Onu 1974 yılında Diriliş dergisinde yayımladığı Amentü’ye getiren süreç
şiirinin ve düşüncesinin ayırt edici vasfı niteliğindedir. 1950’li yıllarda
başlayan yeni şiirin en etkili verimlerinden biri olarak şiire başlayan Özel’i
kendi şiiri, kendi üslubuna taşıyan öz bu niteliktir.’’

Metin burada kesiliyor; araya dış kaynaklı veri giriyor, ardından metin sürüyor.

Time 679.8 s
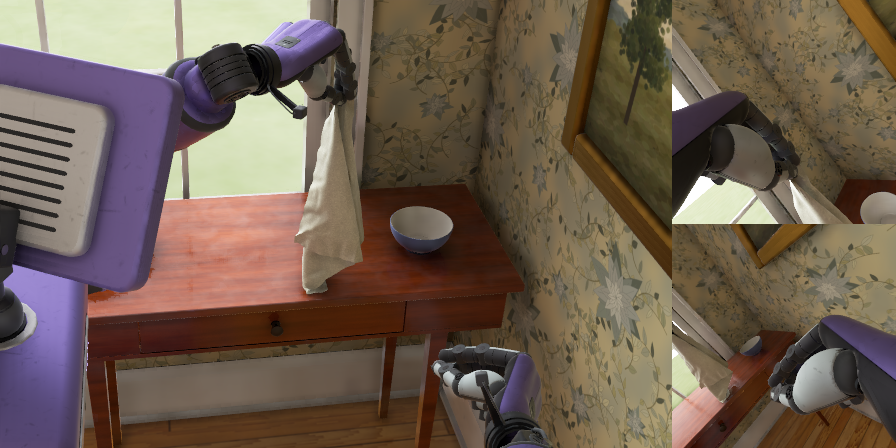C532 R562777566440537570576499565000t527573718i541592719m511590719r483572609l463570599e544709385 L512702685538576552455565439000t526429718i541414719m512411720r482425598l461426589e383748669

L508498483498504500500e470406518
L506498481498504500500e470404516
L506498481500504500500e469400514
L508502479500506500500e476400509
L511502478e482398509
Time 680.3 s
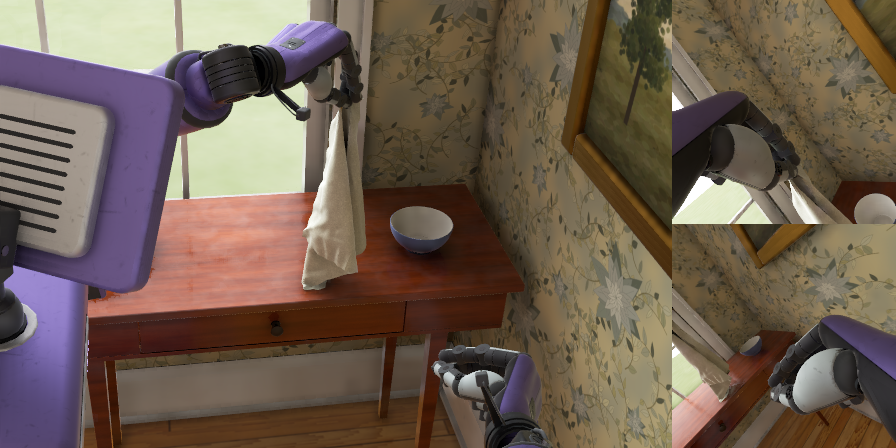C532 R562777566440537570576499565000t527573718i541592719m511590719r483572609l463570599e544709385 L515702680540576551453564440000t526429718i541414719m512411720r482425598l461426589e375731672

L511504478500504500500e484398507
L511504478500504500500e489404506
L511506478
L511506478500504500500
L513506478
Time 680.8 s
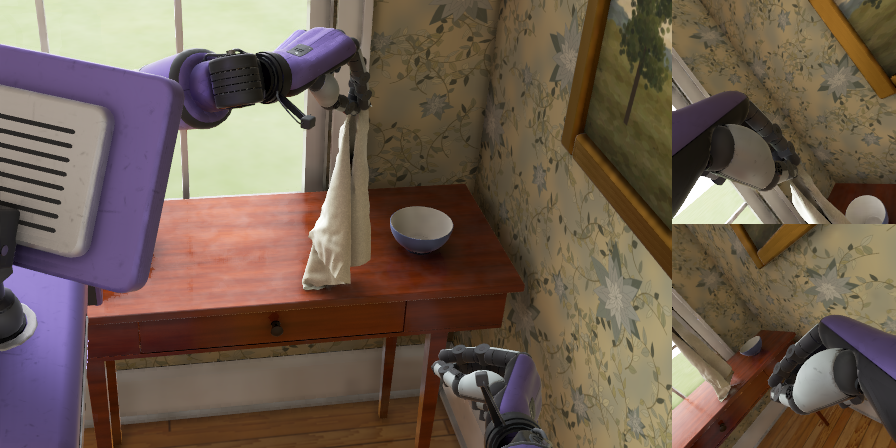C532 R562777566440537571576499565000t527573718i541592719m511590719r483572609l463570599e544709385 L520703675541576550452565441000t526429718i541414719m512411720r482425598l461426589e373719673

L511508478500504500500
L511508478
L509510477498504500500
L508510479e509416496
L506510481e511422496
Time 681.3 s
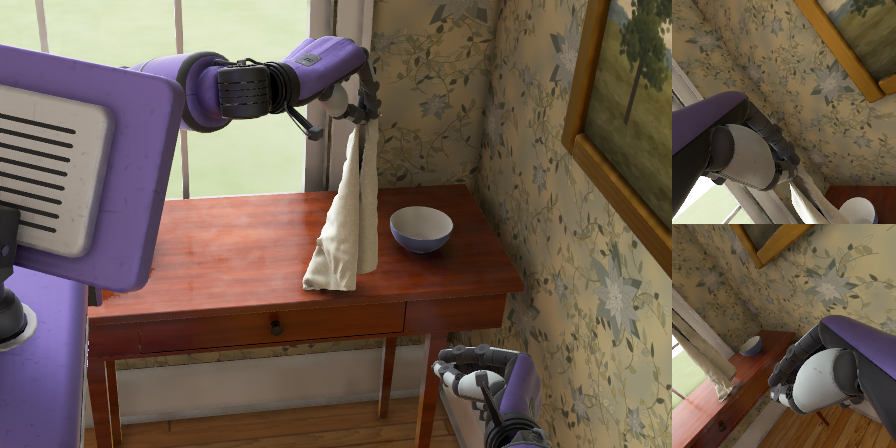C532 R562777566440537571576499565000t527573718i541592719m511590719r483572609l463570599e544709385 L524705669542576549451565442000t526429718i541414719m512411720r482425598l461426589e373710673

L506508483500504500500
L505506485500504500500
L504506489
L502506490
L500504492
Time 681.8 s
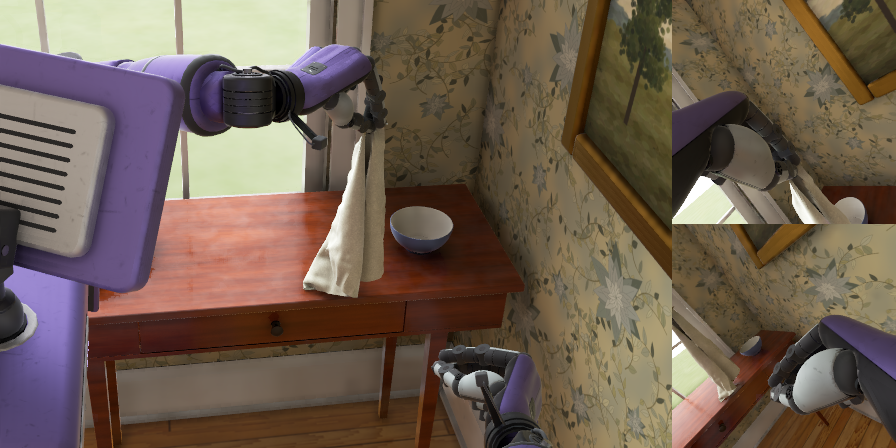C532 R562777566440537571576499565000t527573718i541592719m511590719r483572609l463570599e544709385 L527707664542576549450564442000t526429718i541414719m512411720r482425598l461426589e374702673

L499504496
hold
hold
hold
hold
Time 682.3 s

Yine editörlerimizin de belirttiği gibi İsmet Özel yazarlık hayatı
boyunca “Asıl Cesaret” neyi
gerektiriyorsa onu yazmış, “Zor Zamanda Konuşmak” neyi icap ediyorsa onu
söylemiştir. Onun bu yönü, “nasıl dava adamı, fikir adamı ve Müslüman
olunur?” sorularının canlı cevabı gibidir. Ondan öğreneceğimiz daha çok şey
vardır.
Bu eserin vücuda gelmesinde katkıda bulunan değerli yazarlarımıza,
hocalarımıza da ayrı ayrı teşekkür ediyorum. İçindekiler kısmına hızlıca bir
göz attığımda; Hasan Aycın, Osman Özbahçe, Mehmet Solak, Faruk Uysal, Ali
Ayçil, Hüseyin Akın, A. Ali Ural, İbrahim Demirci, Selçuk Küpçük, İsmail
Süphandağlı, Mustafa Kurt, Şaban Sağlık, Necip Tosun, Mustafa Çiftçi, Nureddin
Durman, Asım Öz, Muhammed Hüküm, Mehmet Evkuran, Kamil Yeşil, Yunus Emre
Altuntaş, Şafak Çelik, Ahmet Edip Başaran, Ali Sali, Mustafa Uçurum, İbrahim
Tüzer, Kemal S. Sayar, Nuray Alper ve Ertan Yıldırım gibi tanıdık isimlerle
karşılaşıyorum.
Bu çalışmada bendenize de bir yazı ile katkıda bulunma bahtiyarlığını
yaşatan kıymetli editörlerimize ve özellikle Faruk Uysal hocama teşekkürü bir
borç bilirim.
Bu önemli eser gerçekten her türlü takdirin üzerindedir. Bize ve
edebiyatımıza böylesine önemli bir eser kazandıran Hece Dergisi sahibi Ömer
Faruk Ergezen’e, yayın kuruluna ve eseri hazırlayan editörlerimize bir kez daha
teşekkür ediyorum.
Değerli üstadımız İsmet Özel’e de sağlıklı nice uzun yıllar yaşamasını ve
bizlere daha nice eserler vermesini diliyorum.